Jiayi Weng: Learning Beyond Gradients
Source: trinkle23897.github.io blog post · amplified by @MillionInt tweet · raw twitter file Tier: 2 — Agentic systems / RL critique
TL;DR
Jiayi Weng (former OpenAI / Tianshou author) argues that the next paradigm after pretraining and RL is iterated heuristic learning: a coding agent reads failures, edits a programmatic policy, runs it, and continues. As proof, Codex iterated a pure NumPy + cv2 closed-loop heuristic policy for VizDoom D3 Battle, no neural network training, no map, no object coordinates, no seed-specific routes. It works. The framing in the tweet that amplified it: "this is unfortunately mostly a bearish take on RL."
What is being claimed
- The classical objection to heuristic policies (handcrafted rules, expensive to maintain, brittle) was a maintenance-cost argument, not a capability argument.
- Coding agents change the maintenance cost curve. A policy expressed in Python is now continuously editable by an AI in response to failures, in a tight read-failure-edit-run loop. The artifact lives in source control rather than weights.

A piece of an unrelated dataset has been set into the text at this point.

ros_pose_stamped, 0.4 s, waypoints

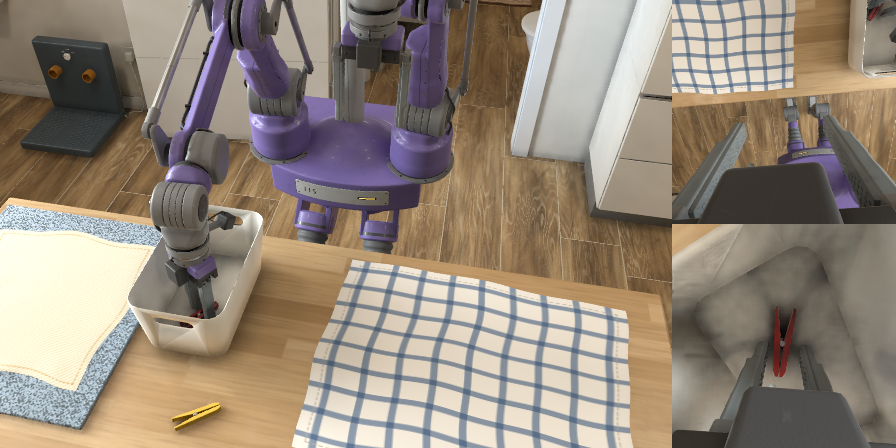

- Continual learning has stalled in the neural-network frame because of catastrophic forgetting. In the program frame, "learning something new" is a code edit, not a parameter update, so adding a new capability does not overwrite an old one.
- Weng frames the open question explicitly: could iterated heuristic learning be the next paradigm after pretraining, RLHF, and RL/RLVR?
Why this matters in light of prior wiki pages
This is the second non-RL alternative paradigm to land in three weeks.
- 2026-04-16 PreRL / DSRL moved RL from P(y|x) to P(y) (the marginal). It is still RL, but at a different distribution layer.
- 2026-04-19 VGF reframed behavior-regularized RL as optimal transport. Still RL, different math.
- 2026-05-10 (this post) Iterated heuristic learning says: skip the gradient entirely, let the agent edit code.
If the wiki was reading these as "RL has multiple layers of improvement still to mine," Weng's piece is the alternative reading: "the gradient may be the wrong substrate to begin with for some classes of problem." He does not argue this universally, his demo is VizDoom D3 (a small policy with structured state), not a frontier agentic task. But the framing is the deeper claim.
The composition with the skill curation cluster (StraTA, Skill1, SkillOS — 2026-05-09) is direct. SkillOS already separates a frozen executor from a trainable curator that updates an external SkillRepo. Weng's framing is the next step: the SkillRepo is just code, and the curator is the coding agent. The persistent-skill-memory thread arrived at the same architecture from the agent side; Weng arrives at it from the RL-critique side.
The connection to 2026-05-08 ResRL (negative-sample projection in RL) is also visible. ResRL is a careful structural fix to GRPO's bias. Weng would say: maybe GRPO is the wrong layer to fix.
Open questions
- What classes of problem benefit? VizDoom D3 has dense, observable state and discrete action structure. The bet that this transfers to open-ended agentic tasks (web browsing, code review, multi-document research) is unproven.
- The "code corpus" version of catastrophic forgetting. Code edits do interfere. Add a new branch in a heuristic and you can break an old branch. The claim that "rules don't overwrite" is true at the file level but may not be true at the behavioral level.
- What is the ceiling? The headline VizDoom result is "works surprisingly well." Surprising relative to what? A pure-NN baseline trained for the same compute? A skill-augmented agent? The post does not give the comparison.
Implication for cere-bro tracking
This is a meta-level signal worth flagging. The wiki has been logging RL-improvement papers (TIP 04-16, LongAct 04-18, PreRL 04-16, VGF 04-19, ResRL 05-08, Balanced Aggregation 05-09) as if RL is the substrate to fix. Weng's framing is that some classes of agentic learning may not need that substrate at all. If a major lab publishes an iterated-heuristic-learning paper at the frontier scale within 90 days, the framing-shift becomes load-bearing.